= Cifra (musical genre) =

In Argentina and Uruguay Cifra is a genre of traditional melody with accompaniment, associated with usually improvised lyrics.

In this genre the lyrics are improvised by two competing performers;by two or more participants taking turns, based on impromptu or made-up stanzas; or by a solo performer who improvises on a topic requested by his audience. But the cifra is mainly the song of the "payadores" (singers from Argentinian Pampa) who improvise in opposition. The way in which this interrupted song is combined and linked to the strumming of the guitar is the most characteristic of it and, a characteristic unique among American songbooks.

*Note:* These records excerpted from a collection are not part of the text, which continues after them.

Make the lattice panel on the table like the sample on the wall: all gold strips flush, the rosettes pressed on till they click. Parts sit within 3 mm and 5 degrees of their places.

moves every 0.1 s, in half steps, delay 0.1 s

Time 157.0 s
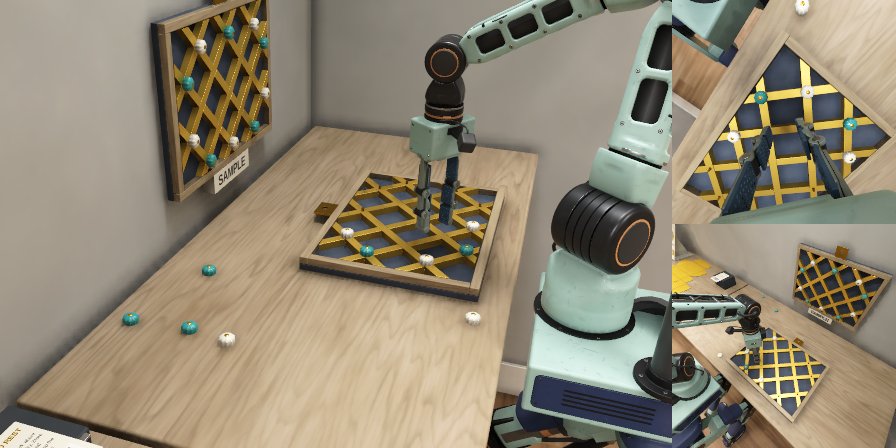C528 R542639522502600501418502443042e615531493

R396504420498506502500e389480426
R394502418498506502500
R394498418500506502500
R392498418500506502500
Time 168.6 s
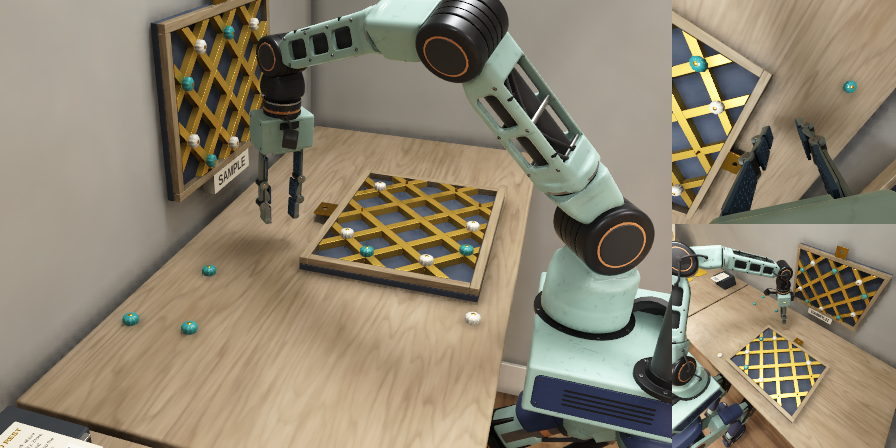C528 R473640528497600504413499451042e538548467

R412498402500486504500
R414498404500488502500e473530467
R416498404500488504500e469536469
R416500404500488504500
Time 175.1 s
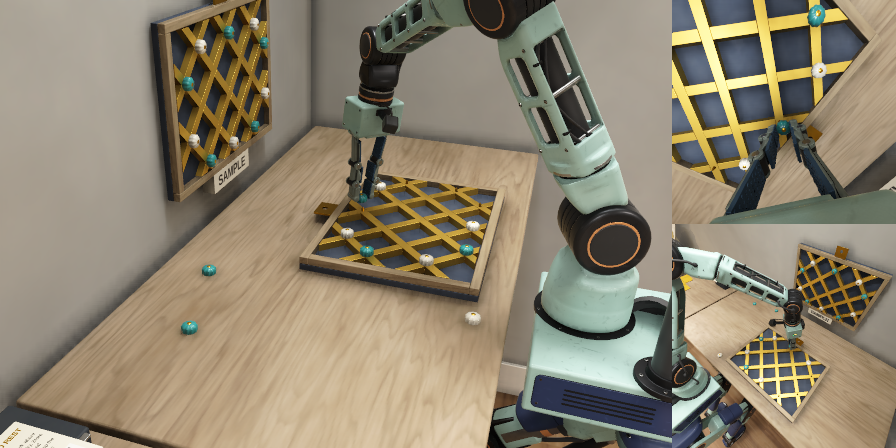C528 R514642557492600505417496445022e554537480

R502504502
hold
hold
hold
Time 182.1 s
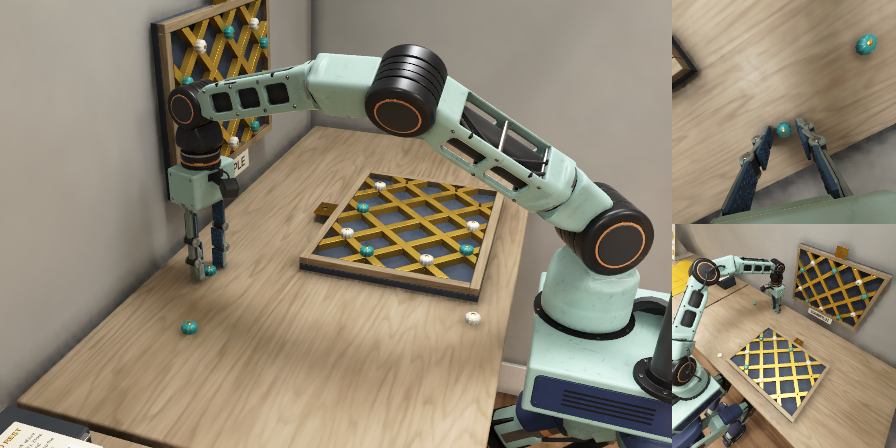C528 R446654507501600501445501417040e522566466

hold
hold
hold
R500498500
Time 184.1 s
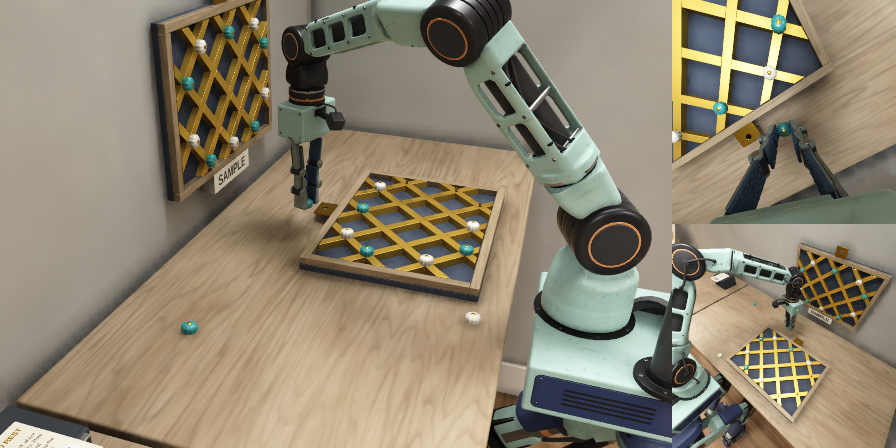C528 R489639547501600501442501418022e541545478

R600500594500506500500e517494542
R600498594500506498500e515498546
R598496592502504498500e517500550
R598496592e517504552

In fact, the song dialogues with the guitar. A series of strummed chords serves as a prelude. When the singer raises his voice, the guitar goes silent. Once one or two verses are finished, the strumming or some grave note punctuated by a brief interlude breaks again, and thus, the verse runs to the end. No having measure for interludes or account for repetitions of verses, the form is more or less free. In the best times of the genre, it was used as a confrontation between two singers to change sharp questions or answers in strophe.

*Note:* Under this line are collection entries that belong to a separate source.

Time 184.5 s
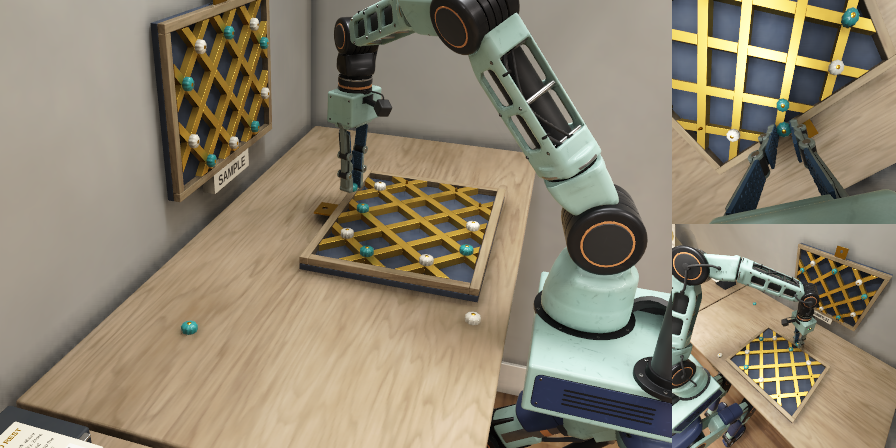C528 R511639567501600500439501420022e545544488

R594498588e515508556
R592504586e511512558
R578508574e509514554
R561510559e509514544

While strumming the initial prelude, the payador thinks about his first question and, launched to sing the verses, interrupts and interludes as much as he needs to continue thinking about the idea or the versification; keep it up until it complete the thought and stanza. At that moment his opponent choose the verse of the question and initiates his response in the same way. An improviser is all the more skilled the less the number of repetitions and interludes required to be versed.